RNA-seq reads from liver tissue were firstly aligned to the genome using STAR (v2.7.11b)12, with the parameters “—alignIntroMax 100000 –outWigType wiggle” to generate the hints for exonic regions from the output coverage wig file. Then, transcripts were assembled de novo using Trinity13 and mapped to the reference genome to determine gene coordinates. Gene prediction was further refined with the Braker214, utilizing RNA-seq reads to assist in the process. The EVidenceModeler (EVM) software (v2.1.0)15 was then employed to integrate predicted genes and transcript alignments into weighted consensus gene models, creating a unified automated gene structure annotation system. This approach yielded a total of 16,079 transcripts from 13,868 genes in L. capensis genome (Table 3). Functional annotation of these genes was performed by eggnog-mapper (v2.1.12)16 diamond tool with the eggNOG 5.0 database17.

Table 3 Summary of genes identified in the assembled genome.

Repetitive elements identification

Repetitive sequences were annotated using both de novo prediction and homology-based methods.

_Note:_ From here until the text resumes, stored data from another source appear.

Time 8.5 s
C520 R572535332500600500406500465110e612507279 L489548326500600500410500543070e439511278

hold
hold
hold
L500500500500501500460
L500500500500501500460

For de novo prediction, RepeatModeler (v2.0.1)18 was employed to create a repeat library and TEclass219 was used to annotate unclassified repeat sequences. RepeatMasker (v 4.1.1)20 was then utilized to annotate the repetitive elements, identifying 46.13% (1,365,670,423 bp) of the assembled genomes as repeat sequences, with long interspersed nuclear elements (LINEs) being the predominant type. Additionally, repetitive elements were detected through comparison with the RepBase database21, yielding a repeat content of 43.54% (1,289,204,280 bp), with short interspersed nuclear elements (SINEs) being the most prevalent (Table 4).

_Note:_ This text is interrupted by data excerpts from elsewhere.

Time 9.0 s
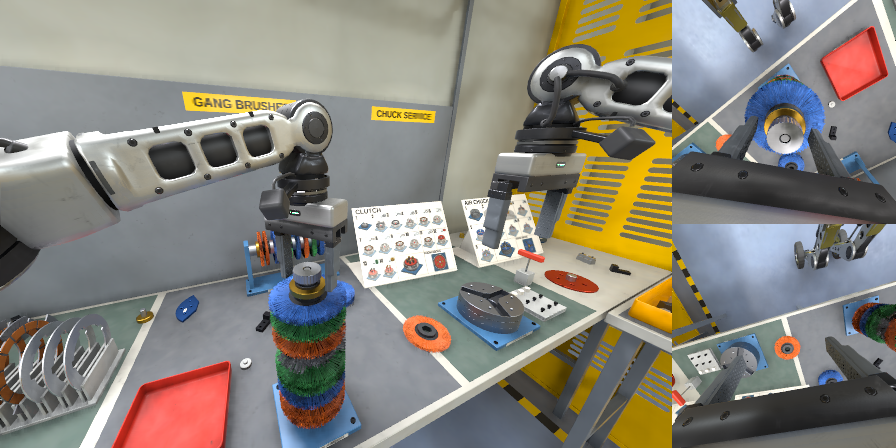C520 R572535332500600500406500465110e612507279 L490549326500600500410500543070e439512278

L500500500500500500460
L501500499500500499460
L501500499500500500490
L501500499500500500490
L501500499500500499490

Table 4 Summary of repeat annotation statistics.

Genome synteny analysis

Synteny analysis was performed on our assembly of L. capensis with the domestic rabbit, Oryctolagus cuniculus22 (Genome assembly accession no. UM_NZW_1.0), and the European hare, Lepus europaeus23 (Genome assembly accession no. mLepTim1.pri) using MCScanX24 module implemented in the Tbtools software25. The analysis revealed that L. capensis and Lepus europaeus exhibit higher genomic homology with Oryctolagus cuniculus (Fig. 3), Chromosomes of L. capensis were numbered consistently with those of Lepus europaeus, but inconsistently with Oryctolagus cuniculus.

Fig. 3
figure 3

Synteny analysis between assembly of Lepus capensis and other two species (Oryctolagus cuniculus and Lepus europaeus). Homologous genes are represented by grey lines connecting chromosomes.

Ethics statement

All experimental procedures and animal use were approved by the Institutional Animal Care and Use Committee at Northwest A&F University (approval no. DK2024050).

Data Records

All raw sequencing data, including genomic short sequencing reads, PacBio HiFi reads, Hi-C data, and RNA-Seq reads, reported in this study have been deposited in the China National Genomics Data Center (CNGB)26,27 Genome Sequence Archive (GSA) database under accession number CRA01805728, with the BioProject accession number PRJCA02833529. The genome assembly is available in the NCBI GenBank with accession number JBHEQN00000000030. Furthermore, the genome assembly has also been deposited in Genome Warehouse (GWH) of CNGB under accession number GWHFCZH00000000.131. Additionally, the genome annotation in GFF format is accessible via the Figshare database32.

Technical Validation

The quality of the genome assembly was evaluated using BUSCO (v4.1.4)33 (glires_odb10 database, parameters: -evalue 1e-05) to assess completeness and accuracy. The BUSCO analysis indicated that, 98.2% of genes were fully represented, with 95.7% as single-copy genes and 2.5% resulting from duplication events. Additionally, 89 Gb of short sequencing reads were aligned back to the finally assembled genome using BWA-MEM34, achieving an alignment rate of 99.5%.